Prior Lake goaltender Kyle Miller has an encounter with Mankato West's Ville Rantanen. Photo by Helen Nelson
“I was just kind of waiting for him to make his move,” said Miller, who finished with 31 saves, about 10 of them coming courtesy of Rantanen blasts. “I thought he would deke a little more, but he took his shot.”
Rantanen scored 56 points (23 goals, 33 assists) in 25 games last season for Kiekko-Espoo, a U-18 team in Finland.
“I’ve always been a scorer,” Rantanen said.
Playing in the Big 9 Conference and against mostly southern Minnesota competition certainly hasn’t hurt Rantanen’s point total. He scored a combined 11 points in two games against Mankato East, which has won just one of its 18 games so far.
Rantanen scored 19 goals in the Scarlets’ first five games, but his production has slowed in the season’s second half as West’s schedule has become more difficult and opposing defenses pay close attention to the Flying Finn.
“I don’t know if maybe the season is getting to him, you know, being away from home,” Mankato West coach Curtis Doell said. “He is just not getting the full 51 minutes in.
“He turned it on again in the third period. When he is moving his feet and skating and shooting the puck instead of trying to beat everybody on the ice, he is a lot more successful.”
Fueled in part by Rantanen’s scoring – his 61 points puts him second in the state through Jan. 28, eight behind leader Tyler Heinonen of Delano -- Mankato West is 12-5-2 after going 11-14-1 last season. The Scarlets are in contention for the Big 9 Conference title and are considered one of the teams capable of beating Section 1A favorite Rochester Lourdes and earning a trip to the state Class 1A tournament.
Rantanen said he’s had to adjust to a more physical style of play than what he had grown accustomed to in Finland.

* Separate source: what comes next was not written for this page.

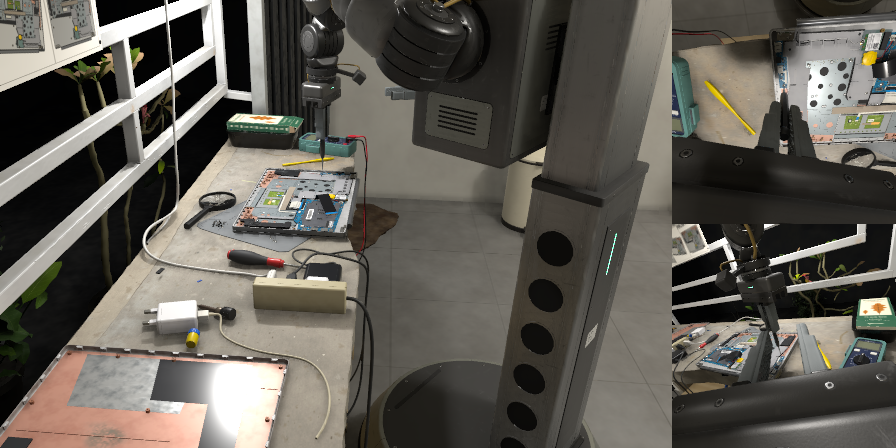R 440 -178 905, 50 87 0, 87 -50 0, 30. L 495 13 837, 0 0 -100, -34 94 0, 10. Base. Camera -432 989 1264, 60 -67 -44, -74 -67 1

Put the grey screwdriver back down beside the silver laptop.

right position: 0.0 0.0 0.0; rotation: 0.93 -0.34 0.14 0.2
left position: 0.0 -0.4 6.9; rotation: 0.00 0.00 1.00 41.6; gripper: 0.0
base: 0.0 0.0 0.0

He’s also noticed that opposing teams have been paying attention to the state scoring charts.
“I’ve seen a lot more man-on-man defense,” he said.
Doell has seen it, too.
“He’s got to realize we are playing the North American game,” Doell said about Rantanen. “Everybody is hitting, everybody is going for you. They know who you are, so they are all coming.”
Ville Rantanen of Mankato West takes a tumble in front of Prior Lake defender. Photo by Helen Nelson
Prior Lake notched one of the biggest wins in the program’s history earlier this season when the Lakers upended Bloomington Jefferson 4-2 on Jan. 20 at the Dakotah! Ice Center in Prior Lake.

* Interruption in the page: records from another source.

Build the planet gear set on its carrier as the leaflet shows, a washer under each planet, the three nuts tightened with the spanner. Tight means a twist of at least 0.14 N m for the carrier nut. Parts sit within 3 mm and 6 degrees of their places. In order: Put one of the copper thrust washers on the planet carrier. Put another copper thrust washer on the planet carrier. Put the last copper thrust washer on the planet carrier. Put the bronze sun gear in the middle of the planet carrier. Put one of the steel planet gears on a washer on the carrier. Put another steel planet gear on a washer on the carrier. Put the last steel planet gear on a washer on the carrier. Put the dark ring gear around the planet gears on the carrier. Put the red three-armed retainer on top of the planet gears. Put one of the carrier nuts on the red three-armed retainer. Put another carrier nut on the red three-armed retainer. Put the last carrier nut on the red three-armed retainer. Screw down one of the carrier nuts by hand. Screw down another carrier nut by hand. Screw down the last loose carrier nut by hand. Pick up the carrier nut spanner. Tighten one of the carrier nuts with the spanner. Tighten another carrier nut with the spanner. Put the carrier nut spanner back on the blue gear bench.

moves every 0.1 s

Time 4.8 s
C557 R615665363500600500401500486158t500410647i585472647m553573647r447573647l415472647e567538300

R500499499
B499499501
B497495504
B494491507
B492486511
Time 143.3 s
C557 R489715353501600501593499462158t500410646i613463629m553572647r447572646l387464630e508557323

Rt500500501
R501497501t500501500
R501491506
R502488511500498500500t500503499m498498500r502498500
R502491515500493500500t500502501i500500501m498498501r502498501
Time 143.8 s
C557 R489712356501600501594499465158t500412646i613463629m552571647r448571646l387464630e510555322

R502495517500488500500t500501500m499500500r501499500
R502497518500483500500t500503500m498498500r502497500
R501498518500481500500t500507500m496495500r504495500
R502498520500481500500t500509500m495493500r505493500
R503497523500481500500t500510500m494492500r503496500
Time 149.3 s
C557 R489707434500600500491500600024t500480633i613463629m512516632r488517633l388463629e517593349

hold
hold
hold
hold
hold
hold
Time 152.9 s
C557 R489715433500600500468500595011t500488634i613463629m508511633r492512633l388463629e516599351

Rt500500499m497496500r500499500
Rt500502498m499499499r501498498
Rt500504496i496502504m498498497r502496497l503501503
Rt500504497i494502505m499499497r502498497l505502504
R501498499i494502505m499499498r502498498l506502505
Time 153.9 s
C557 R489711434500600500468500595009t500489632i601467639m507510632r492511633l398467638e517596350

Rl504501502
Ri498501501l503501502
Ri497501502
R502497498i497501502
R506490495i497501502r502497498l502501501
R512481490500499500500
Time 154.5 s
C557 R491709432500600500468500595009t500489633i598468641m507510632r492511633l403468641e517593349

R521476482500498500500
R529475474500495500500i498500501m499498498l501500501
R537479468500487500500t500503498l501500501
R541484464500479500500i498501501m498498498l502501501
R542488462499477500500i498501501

The victory was especially sweet for Lakers coach Joe Pankratz, a former Bloomington Jefferson star.
“When we played Jefferson, we played really well,” Pankratz said. “We just did a lot of things right.”
Two nights after the big win over the Jaguars, the Lakers lost 3-1 to high-powered Eagan. The score was 2-1 late in the third period when the Wildcats scored a shorthanded goal to ice the victory.
“We had a good run there where we were playing pretty well,” Pankratz said after Prior Lake tied Mankato West 3-3 on Friday, Jan. 28. “Right now we’re not playing as good as we can play.”
Prior Lake, formerly a member of the Missota Conference, is now in the newly formed South Suburban Conference, a league that features state powers such as Burnsville, Apple Valley, Bloomington Jefferson and Eagan.
The Lakers are 5-10-3 and could play the spoiler role in the Section 2AA playoffs. Burnsville, Edina and Holy Angels are likely to receive top seeds in the section tournament, and Prior Lake could face Jefferson again in the playoffs.
State goal-scoring leader Ville Rantanen, a Mankato West senior, was held to a single assist as the Scarlets skated to a 3-3 tie with Prior Lake on Friday, Jan. 28, at Dakotah! Ice Center in Prior Lake.